This week's Village Voice cover story is about a 33-year-old single mom who says she was fired from Citigroup because the guys in the office couldn't handle her hot bod. To accompany the article, the online version features a whopping twenty photos illustrating just makes Debbie Lorenzana such a distracting co-worker. (She doesn't even work in our office and we're having a hard time getting anything done today.) After careful deliberation, we've whittled the photos down to the top seven shots, for reference purposes only and so not as part of some shameless attempt to drive up page views like the Voice.

Lorenzana says she was fired from Citigroup last summer after finally getting transferred out of the department where her troubles started. Her job title was business banker, providing services to small businesses. After some time on the job, the managers called her into a meeting and, according to her account, told her, " 'Your pants are too tight.' I said, 'I'm sorry, my pants are not too tight! If you want to talk about inappropriate clothes, go downstairs and look at some of the tellers! Some tellers would wear their pants so tight, it was like they had a permanent wedgie.' " But because she signed a mandatory-arbitration clause as a condition of her employment, her harassment case will be settled by an arbitrator, not a judge.

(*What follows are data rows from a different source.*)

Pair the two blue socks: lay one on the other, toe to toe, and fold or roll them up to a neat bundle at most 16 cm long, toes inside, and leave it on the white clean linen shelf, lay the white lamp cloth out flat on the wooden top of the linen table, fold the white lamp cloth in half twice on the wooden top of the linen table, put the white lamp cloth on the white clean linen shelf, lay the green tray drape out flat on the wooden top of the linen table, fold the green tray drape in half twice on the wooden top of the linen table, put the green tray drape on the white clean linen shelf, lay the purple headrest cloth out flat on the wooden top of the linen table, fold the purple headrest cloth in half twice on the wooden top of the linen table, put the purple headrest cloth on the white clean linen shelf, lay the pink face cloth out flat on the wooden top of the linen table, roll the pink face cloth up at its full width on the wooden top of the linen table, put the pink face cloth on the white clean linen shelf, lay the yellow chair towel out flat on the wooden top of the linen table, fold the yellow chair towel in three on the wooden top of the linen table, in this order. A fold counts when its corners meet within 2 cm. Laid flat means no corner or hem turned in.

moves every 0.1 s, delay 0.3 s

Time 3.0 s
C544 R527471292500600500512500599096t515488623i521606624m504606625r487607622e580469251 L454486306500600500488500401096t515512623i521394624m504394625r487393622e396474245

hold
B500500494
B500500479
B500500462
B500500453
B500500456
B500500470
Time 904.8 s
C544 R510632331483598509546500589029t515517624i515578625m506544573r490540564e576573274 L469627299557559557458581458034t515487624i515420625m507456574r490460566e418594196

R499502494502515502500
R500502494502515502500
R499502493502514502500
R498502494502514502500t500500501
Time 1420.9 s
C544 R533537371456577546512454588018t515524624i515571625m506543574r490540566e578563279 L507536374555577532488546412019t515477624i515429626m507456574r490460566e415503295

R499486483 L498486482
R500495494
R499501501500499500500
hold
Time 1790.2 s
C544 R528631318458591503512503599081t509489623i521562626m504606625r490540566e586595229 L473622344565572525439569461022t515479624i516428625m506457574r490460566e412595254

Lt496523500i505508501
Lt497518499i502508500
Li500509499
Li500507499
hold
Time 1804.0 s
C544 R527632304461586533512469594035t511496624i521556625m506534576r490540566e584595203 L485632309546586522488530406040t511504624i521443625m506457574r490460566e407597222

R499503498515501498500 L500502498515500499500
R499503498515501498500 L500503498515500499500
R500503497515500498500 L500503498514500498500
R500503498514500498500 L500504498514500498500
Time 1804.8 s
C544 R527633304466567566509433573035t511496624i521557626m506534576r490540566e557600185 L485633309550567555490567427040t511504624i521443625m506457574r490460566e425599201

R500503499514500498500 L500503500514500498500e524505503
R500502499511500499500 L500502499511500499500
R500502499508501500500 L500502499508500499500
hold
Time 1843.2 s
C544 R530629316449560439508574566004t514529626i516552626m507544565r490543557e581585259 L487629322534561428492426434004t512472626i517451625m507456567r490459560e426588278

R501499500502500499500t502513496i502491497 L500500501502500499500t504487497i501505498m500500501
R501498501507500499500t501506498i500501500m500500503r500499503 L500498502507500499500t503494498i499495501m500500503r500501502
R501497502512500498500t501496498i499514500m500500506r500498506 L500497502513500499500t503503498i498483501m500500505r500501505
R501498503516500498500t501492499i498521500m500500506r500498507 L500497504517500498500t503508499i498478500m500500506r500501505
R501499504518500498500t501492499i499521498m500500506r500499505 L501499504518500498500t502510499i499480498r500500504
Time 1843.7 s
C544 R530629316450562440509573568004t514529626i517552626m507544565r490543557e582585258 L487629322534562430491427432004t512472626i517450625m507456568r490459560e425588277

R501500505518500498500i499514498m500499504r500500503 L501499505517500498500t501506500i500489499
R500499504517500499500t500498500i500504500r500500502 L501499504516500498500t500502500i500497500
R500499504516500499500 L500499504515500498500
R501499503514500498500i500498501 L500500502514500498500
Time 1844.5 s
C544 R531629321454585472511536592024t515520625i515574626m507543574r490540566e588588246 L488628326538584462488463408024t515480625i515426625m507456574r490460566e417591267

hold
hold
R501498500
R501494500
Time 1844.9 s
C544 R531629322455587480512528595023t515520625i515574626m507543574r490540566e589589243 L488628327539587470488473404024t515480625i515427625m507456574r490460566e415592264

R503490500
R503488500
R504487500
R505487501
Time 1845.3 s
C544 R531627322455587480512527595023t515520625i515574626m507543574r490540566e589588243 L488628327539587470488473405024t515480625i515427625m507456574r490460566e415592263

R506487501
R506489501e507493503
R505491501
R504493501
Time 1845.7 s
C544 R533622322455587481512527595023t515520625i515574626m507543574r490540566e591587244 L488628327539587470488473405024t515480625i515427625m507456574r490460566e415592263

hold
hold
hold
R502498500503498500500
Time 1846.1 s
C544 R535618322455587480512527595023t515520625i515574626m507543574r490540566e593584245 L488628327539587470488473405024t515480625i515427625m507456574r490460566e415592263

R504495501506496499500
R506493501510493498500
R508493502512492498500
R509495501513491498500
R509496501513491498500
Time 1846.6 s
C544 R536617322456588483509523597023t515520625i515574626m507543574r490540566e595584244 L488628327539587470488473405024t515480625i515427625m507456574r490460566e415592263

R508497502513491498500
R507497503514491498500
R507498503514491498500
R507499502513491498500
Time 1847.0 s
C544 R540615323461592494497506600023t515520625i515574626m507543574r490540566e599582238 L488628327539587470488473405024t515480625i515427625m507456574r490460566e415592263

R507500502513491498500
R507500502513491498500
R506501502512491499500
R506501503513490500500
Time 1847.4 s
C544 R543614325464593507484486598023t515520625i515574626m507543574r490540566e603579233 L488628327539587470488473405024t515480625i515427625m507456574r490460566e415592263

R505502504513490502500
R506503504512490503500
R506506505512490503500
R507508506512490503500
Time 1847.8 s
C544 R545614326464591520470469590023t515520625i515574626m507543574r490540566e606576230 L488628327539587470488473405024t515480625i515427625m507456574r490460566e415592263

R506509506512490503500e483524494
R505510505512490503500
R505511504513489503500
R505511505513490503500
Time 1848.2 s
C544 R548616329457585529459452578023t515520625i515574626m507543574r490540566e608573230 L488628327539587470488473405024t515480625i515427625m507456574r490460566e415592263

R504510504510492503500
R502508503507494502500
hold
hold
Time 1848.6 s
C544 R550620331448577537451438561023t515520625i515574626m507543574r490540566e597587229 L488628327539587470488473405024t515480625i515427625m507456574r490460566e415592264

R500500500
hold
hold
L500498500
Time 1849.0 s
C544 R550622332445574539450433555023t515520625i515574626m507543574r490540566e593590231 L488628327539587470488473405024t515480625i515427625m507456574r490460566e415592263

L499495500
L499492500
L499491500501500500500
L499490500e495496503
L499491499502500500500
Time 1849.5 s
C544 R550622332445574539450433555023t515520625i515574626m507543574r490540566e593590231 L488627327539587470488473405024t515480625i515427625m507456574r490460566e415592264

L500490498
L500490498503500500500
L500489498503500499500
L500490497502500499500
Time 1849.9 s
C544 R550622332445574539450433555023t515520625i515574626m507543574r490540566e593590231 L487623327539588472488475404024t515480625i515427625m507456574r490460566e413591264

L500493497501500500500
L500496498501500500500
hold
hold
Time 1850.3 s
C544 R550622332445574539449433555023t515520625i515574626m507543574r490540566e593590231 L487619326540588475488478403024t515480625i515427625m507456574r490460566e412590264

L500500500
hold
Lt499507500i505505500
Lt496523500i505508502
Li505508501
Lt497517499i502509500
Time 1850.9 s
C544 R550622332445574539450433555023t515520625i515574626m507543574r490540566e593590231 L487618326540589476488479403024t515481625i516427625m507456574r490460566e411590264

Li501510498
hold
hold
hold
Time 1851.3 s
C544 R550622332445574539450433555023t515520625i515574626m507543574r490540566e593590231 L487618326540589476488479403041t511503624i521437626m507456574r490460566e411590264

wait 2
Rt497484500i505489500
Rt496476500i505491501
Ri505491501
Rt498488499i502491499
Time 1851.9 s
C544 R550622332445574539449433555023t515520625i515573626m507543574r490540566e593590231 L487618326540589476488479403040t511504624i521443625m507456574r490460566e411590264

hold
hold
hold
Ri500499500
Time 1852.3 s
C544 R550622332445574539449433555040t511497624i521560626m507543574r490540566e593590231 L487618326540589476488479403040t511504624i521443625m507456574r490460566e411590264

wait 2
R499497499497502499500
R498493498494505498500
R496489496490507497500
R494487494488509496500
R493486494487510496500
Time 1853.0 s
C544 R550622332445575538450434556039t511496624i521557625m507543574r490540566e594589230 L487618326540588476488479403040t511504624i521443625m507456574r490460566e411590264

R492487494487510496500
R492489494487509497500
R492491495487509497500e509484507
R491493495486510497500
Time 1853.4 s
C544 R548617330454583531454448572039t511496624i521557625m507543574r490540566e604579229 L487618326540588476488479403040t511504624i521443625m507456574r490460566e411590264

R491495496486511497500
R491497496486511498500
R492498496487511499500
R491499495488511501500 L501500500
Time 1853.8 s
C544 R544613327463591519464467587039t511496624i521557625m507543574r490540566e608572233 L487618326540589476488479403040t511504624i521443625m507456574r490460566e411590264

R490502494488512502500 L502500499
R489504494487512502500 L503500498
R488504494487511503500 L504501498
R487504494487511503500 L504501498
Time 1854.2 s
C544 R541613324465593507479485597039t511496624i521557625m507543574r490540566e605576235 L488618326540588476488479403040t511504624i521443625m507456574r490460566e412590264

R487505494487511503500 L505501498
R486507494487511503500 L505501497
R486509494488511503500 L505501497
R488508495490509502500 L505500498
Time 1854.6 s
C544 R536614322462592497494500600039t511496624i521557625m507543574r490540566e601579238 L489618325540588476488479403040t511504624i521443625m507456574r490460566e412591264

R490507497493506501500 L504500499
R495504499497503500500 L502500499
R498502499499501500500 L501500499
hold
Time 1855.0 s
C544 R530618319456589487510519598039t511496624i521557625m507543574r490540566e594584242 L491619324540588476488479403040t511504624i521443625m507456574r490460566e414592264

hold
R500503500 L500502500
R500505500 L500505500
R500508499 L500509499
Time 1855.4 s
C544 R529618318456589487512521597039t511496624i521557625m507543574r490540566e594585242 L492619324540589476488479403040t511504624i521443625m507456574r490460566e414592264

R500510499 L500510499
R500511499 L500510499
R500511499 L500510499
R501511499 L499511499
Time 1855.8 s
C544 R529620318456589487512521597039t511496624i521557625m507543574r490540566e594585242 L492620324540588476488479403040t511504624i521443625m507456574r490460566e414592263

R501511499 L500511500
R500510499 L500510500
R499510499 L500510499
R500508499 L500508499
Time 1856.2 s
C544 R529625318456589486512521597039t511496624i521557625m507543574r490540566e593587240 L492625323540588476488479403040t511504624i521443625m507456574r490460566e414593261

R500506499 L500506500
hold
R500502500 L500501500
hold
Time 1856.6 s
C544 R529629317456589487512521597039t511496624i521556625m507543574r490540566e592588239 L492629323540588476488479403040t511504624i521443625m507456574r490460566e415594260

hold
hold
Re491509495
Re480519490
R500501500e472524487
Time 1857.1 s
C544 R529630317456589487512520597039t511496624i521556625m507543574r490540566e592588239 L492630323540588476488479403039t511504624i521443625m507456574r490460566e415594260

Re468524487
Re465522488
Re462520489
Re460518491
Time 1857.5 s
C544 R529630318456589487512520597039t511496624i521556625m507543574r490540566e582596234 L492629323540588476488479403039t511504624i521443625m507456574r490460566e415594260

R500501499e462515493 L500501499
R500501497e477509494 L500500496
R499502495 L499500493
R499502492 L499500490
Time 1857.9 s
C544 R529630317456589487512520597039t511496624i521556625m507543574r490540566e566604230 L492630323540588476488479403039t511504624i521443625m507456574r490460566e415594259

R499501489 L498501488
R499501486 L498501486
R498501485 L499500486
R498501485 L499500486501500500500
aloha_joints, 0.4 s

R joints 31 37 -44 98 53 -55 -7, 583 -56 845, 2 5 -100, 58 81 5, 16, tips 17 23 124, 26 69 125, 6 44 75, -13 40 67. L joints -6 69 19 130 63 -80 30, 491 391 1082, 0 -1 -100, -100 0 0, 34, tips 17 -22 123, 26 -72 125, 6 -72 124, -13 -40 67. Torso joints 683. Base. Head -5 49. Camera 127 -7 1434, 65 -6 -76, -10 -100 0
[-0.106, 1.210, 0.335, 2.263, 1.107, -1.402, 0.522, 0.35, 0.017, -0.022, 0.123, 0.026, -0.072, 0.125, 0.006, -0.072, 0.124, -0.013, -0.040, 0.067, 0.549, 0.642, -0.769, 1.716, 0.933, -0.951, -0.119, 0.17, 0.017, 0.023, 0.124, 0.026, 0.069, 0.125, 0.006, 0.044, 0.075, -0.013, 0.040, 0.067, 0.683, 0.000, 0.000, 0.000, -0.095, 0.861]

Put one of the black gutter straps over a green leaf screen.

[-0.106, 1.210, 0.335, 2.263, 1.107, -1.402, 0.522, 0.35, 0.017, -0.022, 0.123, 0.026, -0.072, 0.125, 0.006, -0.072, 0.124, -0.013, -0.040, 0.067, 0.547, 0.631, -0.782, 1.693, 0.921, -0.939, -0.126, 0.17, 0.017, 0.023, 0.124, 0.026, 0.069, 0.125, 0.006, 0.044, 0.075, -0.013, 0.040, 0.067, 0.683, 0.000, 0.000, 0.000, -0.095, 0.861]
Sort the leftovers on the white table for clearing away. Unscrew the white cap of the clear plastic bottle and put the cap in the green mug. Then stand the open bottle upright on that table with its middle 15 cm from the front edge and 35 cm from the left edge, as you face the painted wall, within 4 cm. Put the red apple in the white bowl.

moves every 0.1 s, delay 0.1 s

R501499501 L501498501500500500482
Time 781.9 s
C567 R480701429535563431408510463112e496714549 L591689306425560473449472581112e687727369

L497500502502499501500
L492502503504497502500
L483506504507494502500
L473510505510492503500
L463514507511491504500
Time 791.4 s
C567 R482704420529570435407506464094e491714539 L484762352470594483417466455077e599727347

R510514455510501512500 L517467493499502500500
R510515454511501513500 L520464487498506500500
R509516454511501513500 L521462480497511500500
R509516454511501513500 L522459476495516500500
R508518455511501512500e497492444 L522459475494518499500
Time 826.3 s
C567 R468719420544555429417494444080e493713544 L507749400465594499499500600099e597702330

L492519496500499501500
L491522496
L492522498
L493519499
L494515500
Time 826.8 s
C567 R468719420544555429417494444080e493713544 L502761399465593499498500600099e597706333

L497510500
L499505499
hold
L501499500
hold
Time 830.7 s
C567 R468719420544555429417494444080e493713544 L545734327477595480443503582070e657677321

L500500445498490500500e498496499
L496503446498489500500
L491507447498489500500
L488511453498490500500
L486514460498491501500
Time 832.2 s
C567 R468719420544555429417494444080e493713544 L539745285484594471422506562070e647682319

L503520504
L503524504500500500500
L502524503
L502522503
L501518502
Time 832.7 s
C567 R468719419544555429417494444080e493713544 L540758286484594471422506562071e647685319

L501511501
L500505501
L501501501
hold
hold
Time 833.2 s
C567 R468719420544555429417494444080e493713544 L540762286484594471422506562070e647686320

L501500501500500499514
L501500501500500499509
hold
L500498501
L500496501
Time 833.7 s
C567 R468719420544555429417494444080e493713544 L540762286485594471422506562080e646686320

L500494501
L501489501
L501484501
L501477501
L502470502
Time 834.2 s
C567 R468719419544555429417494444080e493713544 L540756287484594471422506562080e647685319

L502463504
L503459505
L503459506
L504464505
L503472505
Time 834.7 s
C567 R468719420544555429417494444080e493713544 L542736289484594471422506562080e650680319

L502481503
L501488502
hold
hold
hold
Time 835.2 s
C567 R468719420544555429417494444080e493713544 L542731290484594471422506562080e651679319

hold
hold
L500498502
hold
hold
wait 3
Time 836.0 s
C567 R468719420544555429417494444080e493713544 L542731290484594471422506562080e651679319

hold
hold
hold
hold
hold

Her suit claims that, "as a result of her tall stature, coupled with her curvaceous figure, she should not wear classic high-heeled business shoes, as this purportedly drew attention to her body in a manner that was upsetting to her easily distracted male managers." Lorenzana's lawyer Jack Turner tells the Voice, "It's like saying that we can't think anymore 'cause our penises are standing up—and we cannot think about you except in a sexual manner—and we can't look at you without wanting to have sexual intercourse with you. And it's up to you, gorgeous woman, to lessen your appeal so that we can focus!" Exactly! In fact, if Lorenzana had simply been courteous enough to work in a Burka, maybe Citigroup wouldn't have lost all those billions of dollars last year.